The co-founder of Koko (non-profit that offers peer mental health support) has a Twitter thread (https://twitter.com/RobertRMorris/status/1611450197707464706) about an experiment where they fed requests for help to GPT-3 and help providers could send those AI-generated support messages rather than their own. They found that AI responses were rated higher but also "once people learned the messages were co-created by a machine, it didn’t work." But there have been some interesting questions about the ethics... 🧵 #gpt3
Rob Morris on Twitter

“We provided mental health support to about 4,000 people — using GPT-3. Here’s what happened 👇”

Twitter
I'm a little confused by this response about informed consent (https://twitter.com/RobertRMorris/status/1611582827224797185) but I think it illustrates a significant problem among some researchers with conflating "research ethics" with "would an IRB allow me to do it" which is potentially really harmful.
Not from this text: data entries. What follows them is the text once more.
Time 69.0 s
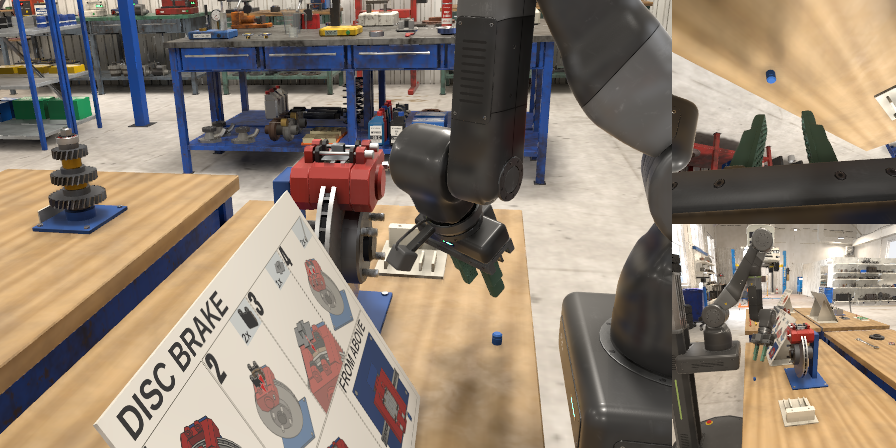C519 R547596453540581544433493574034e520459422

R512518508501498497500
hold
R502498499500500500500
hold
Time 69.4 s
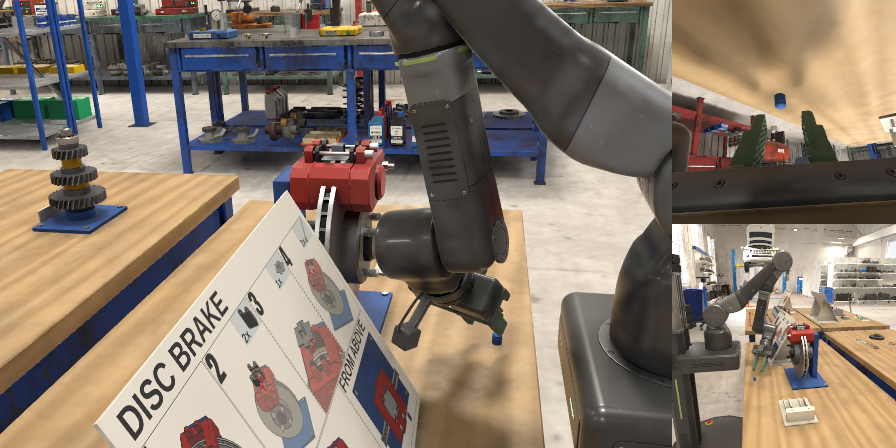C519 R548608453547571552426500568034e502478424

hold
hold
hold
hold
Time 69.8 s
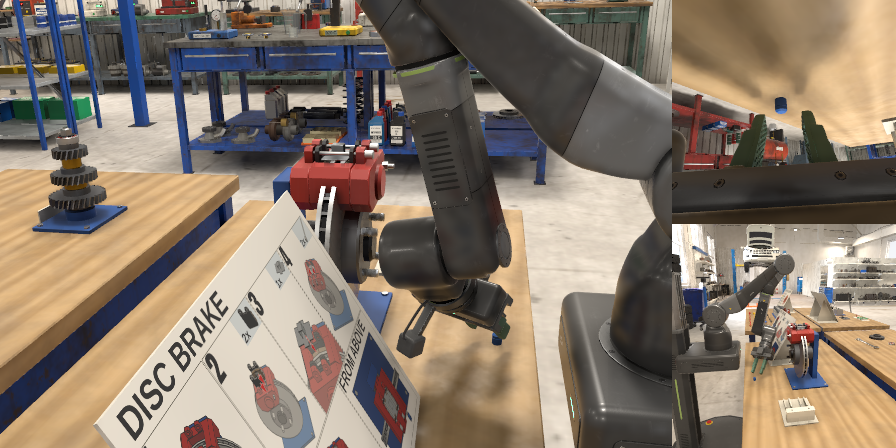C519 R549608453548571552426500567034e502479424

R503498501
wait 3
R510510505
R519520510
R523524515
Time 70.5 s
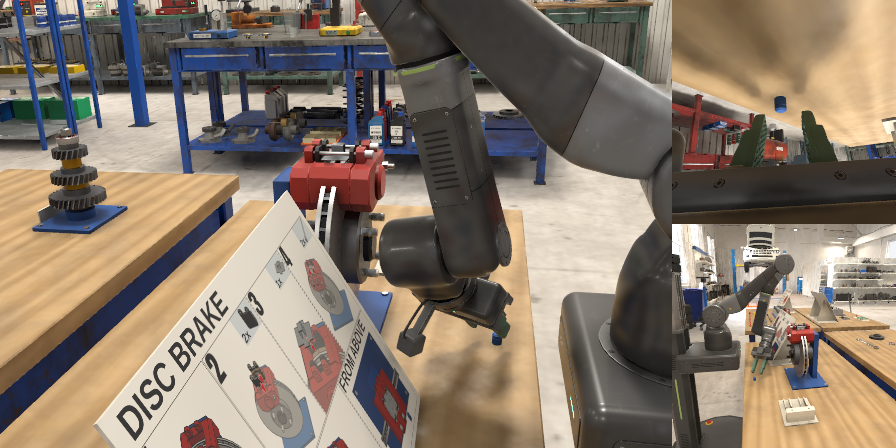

I would hope that the reason to seek informed consent isn't because a regulatory body forces you to, but because it is the right and ethical thing to do. (2/n)
Rob Morris on Twitter

“@royperlis This would be exempt. The model was used to suggest responses for help providers, who could opt in to use it or not. We didn’t use any PII, all anonymous data, no plan to publish. But MGH's IRB is formidable... Couldn't even use red ink in our study flyers if i recall...”

Twitter
But regardless, based on the thread I think that though the help providers were aware of the AI (since they were choosing to use it), it seems that the people seeking help were not aware. Though based on the "once people learned" finding, at least some of them must have been debriefed? Were they essentially following typical protocol for a deception experiment? (Though if that were the case I would have expected that as an answer re: consent rather than "we didn't have to".) (3/n)
The Twitter thread emphasizes that they weren't using PII, but prompts from people seeking mental health support are still potentially quite sensitive, and some folks on Twitter were concerned about data going back to OpenAI - I assume that GPT-3 can run internally though? In which case I suppose the privacy risks would be the same as when people choose to use the system at all. (4/n)

@cfiesler I believe the author later clarified that the people were not directly chatting with the model. It was used more as a tool to help peers craft their responses.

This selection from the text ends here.